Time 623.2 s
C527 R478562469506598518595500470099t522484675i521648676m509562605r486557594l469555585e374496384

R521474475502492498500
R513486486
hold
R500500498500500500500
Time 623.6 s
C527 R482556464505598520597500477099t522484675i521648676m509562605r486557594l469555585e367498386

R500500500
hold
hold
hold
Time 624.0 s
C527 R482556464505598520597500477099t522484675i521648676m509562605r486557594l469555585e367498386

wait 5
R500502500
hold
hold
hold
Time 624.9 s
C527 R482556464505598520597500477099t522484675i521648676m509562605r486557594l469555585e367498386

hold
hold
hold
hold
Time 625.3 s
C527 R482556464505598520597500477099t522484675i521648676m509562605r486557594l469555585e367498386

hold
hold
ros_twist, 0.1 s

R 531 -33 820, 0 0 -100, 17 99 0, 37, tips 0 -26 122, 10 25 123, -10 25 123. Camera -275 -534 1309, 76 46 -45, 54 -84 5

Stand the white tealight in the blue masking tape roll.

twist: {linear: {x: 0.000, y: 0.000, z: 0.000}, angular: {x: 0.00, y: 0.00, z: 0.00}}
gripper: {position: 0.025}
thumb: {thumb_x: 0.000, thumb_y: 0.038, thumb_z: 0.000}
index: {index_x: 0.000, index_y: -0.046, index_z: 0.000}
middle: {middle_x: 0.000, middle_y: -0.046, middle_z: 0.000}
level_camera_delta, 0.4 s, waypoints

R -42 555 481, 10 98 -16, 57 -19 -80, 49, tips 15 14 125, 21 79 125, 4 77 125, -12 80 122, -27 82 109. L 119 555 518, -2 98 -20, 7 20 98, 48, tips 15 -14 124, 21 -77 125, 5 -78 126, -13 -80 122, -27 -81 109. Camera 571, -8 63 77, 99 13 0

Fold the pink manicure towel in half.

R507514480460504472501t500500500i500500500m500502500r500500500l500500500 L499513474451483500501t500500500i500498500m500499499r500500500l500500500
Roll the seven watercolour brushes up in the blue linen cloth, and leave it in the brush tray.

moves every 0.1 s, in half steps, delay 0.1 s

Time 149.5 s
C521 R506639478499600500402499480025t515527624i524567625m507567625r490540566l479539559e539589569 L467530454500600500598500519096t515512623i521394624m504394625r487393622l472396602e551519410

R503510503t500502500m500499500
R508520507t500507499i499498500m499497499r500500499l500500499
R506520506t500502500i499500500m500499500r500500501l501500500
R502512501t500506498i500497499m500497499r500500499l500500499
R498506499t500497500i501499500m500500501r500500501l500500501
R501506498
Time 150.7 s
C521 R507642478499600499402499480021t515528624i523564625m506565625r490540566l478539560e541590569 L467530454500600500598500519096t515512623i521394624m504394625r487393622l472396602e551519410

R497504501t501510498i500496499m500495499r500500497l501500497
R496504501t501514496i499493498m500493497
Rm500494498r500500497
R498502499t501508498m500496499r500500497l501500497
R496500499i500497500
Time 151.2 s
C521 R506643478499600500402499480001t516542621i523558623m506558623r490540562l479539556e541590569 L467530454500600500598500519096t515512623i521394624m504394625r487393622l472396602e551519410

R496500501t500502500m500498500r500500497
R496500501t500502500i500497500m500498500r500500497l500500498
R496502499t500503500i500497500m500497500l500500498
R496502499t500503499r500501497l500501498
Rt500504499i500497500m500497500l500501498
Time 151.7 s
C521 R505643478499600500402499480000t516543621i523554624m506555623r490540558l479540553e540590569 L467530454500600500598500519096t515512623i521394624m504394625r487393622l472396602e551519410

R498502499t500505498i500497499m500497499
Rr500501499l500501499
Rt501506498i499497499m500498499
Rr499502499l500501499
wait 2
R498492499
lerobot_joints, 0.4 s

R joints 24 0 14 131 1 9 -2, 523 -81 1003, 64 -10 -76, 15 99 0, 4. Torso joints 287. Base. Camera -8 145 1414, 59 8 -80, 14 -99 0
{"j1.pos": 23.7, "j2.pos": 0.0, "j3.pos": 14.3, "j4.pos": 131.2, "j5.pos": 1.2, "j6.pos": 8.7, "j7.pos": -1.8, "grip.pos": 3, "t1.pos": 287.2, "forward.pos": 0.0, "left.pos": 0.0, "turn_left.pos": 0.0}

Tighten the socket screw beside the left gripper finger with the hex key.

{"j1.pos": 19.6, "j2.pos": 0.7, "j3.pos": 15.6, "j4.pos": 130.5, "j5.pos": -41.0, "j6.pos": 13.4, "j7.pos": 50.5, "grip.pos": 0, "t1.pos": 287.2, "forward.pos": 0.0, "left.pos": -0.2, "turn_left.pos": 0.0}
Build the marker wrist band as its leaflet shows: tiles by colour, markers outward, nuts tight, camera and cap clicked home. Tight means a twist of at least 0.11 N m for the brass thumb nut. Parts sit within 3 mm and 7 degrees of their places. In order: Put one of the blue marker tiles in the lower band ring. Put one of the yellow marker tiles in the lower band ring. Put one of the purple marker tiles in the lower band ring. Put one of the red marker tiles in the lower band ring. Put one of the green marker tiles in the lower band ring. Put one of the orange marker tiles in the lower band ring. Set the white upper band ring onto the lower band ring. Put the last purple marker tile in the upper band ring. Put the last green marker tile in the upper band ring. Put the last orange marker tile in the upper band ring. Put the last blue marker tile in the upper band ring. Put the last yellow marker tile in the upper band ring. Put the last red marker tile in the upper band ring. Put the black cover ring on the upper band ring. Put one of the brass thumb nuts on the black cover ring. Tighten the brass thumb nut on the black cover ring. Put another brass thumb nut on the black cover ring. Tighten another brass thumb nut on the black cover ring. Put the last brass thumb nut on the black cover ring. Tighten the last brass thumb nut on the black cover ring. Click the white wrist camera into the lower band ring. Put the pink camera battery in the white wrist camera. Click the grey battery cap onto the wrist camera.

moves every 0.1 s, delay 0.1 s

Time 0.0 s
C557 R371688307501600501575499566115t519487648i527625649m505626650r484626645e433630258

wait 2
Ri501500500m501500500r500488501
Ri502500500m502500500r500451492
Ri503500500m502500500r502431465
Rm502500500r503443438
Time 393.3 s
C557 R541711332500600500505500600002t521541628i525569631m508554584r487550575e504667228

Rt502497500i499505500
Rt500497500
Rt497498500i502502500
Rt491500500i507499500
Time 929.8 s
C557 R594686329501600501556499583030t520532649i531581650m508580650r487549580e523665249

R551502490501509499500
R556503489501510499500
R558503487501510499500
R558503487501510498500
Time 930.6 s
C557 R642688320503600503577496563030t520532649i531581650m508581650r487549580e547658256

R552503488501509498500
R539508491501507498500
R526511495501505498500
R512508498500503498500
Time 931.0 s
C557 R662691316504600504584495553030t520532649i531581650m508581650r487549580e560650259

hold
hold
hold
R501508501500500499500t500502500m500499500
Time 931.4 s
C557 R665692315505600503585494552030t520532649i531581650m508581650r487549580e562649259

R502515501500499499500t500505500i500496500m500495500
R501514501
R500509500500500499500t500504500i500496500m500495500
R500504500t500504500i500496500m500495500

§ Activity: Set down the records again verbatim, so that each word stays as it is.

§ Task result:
Time 623.2 s
C527 R478562469506598518595500470099t522484675i521648676m509562605r486557594l469555585e374496384

R521474475502492498500
R513486486
hold
R500500498500500500500
Time 623.6 s
C527 R482556464505598520597500477099t522484675i521648676m509562605r486557594l469555585e367498386

R500500500
hold
hold
hold
Time 624.0 s
C527 R482556464505598520597500477099t522484675i521648676m509562605r486557594l469555585e367498386

wait 5
R500502500
hold
hold
hold
Time 624.9 s
C527 R482556464505598520597500477099t522484675i521648676m509562605r486557594l469555585e367498386

hold
hold
hold
hold
Time 625.3 s
C527 R482556464505598520597500477099t522484675i521648676m509562605r486557594l469555585e367498386

hold
hold
ros_twist, 0.1 s

R 531 -33 820, 0 0 -100, 17 99 0, 37, tips 0 -26 122, 10 25 123, -10 25 123. Camera -275 -534 1309, 76 46 -45, 54 -84 5

Stand the white tealight in the blue masking tape roll.

twist: {linear: {x: 0.000, y: 0.000, z: 0.000}, angular: {x: 0.00, y: 0.00, z: 0.00}}
gripper: {position: 0.025}
thumb: {thumb_x: 0.000, thumb_y: 0.038, thumb_z: 0.000}
index: {index_x: 0.000, index_y: -0.046, index_z: 0.000}
middle: {middle_x: 0.000, middle_y: -0.046, middle_z: 0.000}
level_camera_delta, 0.4 s, waypoints

R -42 555 481, 10 98 -16, 57 -19 -80, 49, tips 15 14 125, 21 79 125, 4 77 125, -12 80 122, -27 82 109. L 119 555 518, -2 98 -20, 7 20 98, 48, tips 15 -14 124, 21 -77 125, 5 -78 126, -13 -80 122, -27 -81 109. Camera 571, -8 63 77, 99 13 0

Fold the pink manicure towel in half.

R507514480460504472501t500500500i500500500m500502500r500500500l500500500 L499513474451483500501t500500500i500498500m500499499r500500500l500500500
Roll the seven watercolour brushes up in the blue linen cloth, and leave it in the brush tray.

moves every 0.1 s, in half steps, delay 0.1 s

Time 149.5 s
C521 R506639478499600500402499480025t515527624i524567625m507567625r490540566l479539559e539589569 L467530454500600500598500519096t515512623i521394624m504394625r487393622l472396602e551519410

R503510503t500502500m500499500
R508520507t500507499i499498500m499497499r500500499l500500499
R506520506t500502500i499500500m500499500r500500501l501500500
R502512501t500506498i500497499m500497499r500500499l500500499
R498506499t500497500i501499500m500500501r500500501l500500501
R501506498
Time 150.7 s
C521 R507642478499600499402499480021t515528624i523564625m506565625r490540566l478539560e541590569 L467530454500600500598500519096t515512623i521394624m504394625r487393622l472396602e551519410

R497504501t501510498i500496499m500495499r500500497l501500497
R496504501t501514496i499493498m500493497
Rm500494498r500500497
R498502499t501508498m500496499r500500497l501500497
R496500499i500497500
Time 151.2 s
C521 R506643478499600500402499480001t516542621i523558623m506558623r490540562l479539556e541590569 L467530454500600500598500519096t515512623i521394624m504394625r487393622l472396602e551519410

R496500501t500502500m500498500r500500497
R496500501t500502500i500497500m500498500r500500497l500500498
R496502499t500503500i500497500m500497500l500500498
R496502499t500503499r500501497l500501498
Rt500504499i500497500m500497500l500501498
Time 151.7 s
C521 R505643478499600500402499480000t516543621i523554624m506555623r490540558l479540553e540590569 L467530454500600500598500519096t515512623i521394624m504394625r487393622l472396602e551519410

R498502499t500505498i500497499m500497499
Rr500501499l500501499
Rt501506498i499497499m500498499
Rr499502499l500501499
wait 2
R498492499
lerobot_joints, 0.4 s

R joints 24 0 14 131 1 9 -2, 523 -81 1003, 64 -10 -76, 15 99 0, 4. Torso joints 287. Base. Camera -8 145 1414, 59 8 -80, 14 -99 0
{"j1.pos": 23.7, "j2.pos": 0.0, "j3.pos": 14.3, "j4.pos": 131.2, "j5.pos": 1.2, "j6.pos": 8.7, "j7.pos": -1.8, "grip.pos": 3, "t1.pos": 287.2, "forward.pos": 0.0, "left.pos": 0.0, "turn_left.pos": 0.0}

Tighten the socket screw beside the left gripper finger with the hex key.

{"j1.pos": 19.6, "j2.pos": 0.7, "j3.pos": 15.6, "j4.pos": 130.5, "j5.pos": -41.0, "j6.pos": 13.4, "j7.pos": 50.5, "grip.pos": 0, "t1.pos": 287.2, "forward.pos": 0.0, "left.pos": -0.2, "turn_left.pos": 0.0}
Build the marker wrist band as its leaflet shows: tiles by colour, markers outward, nuts tight, camera and cap clicked home. Tight means a twist of at least 0.11 N m for the brass thumb nut. Parts sit within 3 mm and 7 degrees of their places. In order: Put one of the blue marker tiles in the lower band ring. Put one of the yellow marker tiles in the lower band ring. Put one of the purple marker tiles in the lower band ring. Put one of the red marker tiles in the lower band ring. Put one of the green marker tiles in the lower band ring. Put one of the orange marker tiles in the lower band ring. Set the white upper band ring onto the lower band ring. Put the last purple marker tile in the upper band ring. Put the last green marker tile in the upper band ring. Put the last orange marker tile in the upper band ring. Put the last blue marker tile in the upper band ring. Put the last yellow marker tile in the upper band ring. Put the last red marker tile in the upper band ring. Put the black cover ring on the upper band ring. Put one of the brass thumb nuts on the black cover ring. Tighten the brass thumb nut on the black cover ring. Put another brass thumb nut on the black cover ring. Tighten another brass thumb nut on the black cover ring. Put the last brass thumb nut on the black cover ring. Tighten the last brass thumb nut on the black cover ring. Click the white wrist camera into the lower band ring. Put the pink camera battery in the white wrist camera. Click the grey battery cap onto the wrist camera.

moves every 0.1 s, delay 0.1 s

Time 0.0 s
C557 R371688307501600501575499566115t519487648i527625649m505626650r484626645e433630258

wait 2
Ri501500500m501500500r500488501
Ri502500500m502500500r500451492
Ri503500500m502500500r502431465
Rm502500500r503443438
Time 393.3 s
C557 R541711332500600500505500600002t521541628i525569631m508554584r487550575e504667228

Rt502497500i499505500
Rt500497500
Rt497498500i502502500
Rt491500500i507499500
Time 929.8 s
C557 R594686329501600501556499583030t520532649i531581650m508580650r487549580e523665249

R551502490501509499500
R556503489501510499500
R558503487501510499500
R558503487501510498500
Time 930.6 s
C557 R642688320503600503577496563030t520532649i531581650m508581650r487549580e547658256

R552503488501509498500
R539508491501507498500
R526511495501505498500
R512508498500503498500
Time 931.0 s
C557 R662691316504600504584495553030t520532649i531581650m508581650r487549580e560650259

hold
hold
hold
R501508501500500499500t500502500m500499500
Time 931.4 s
C557 R665692315505600503585494552030t520532649i531581650m508581650r487549580e562649259

R502515501500499499500t500505500i500496500m500495500
R501514501
R500509500500500499500t500504500i500496500m500495500
R500504500t500504500i500496500m500495500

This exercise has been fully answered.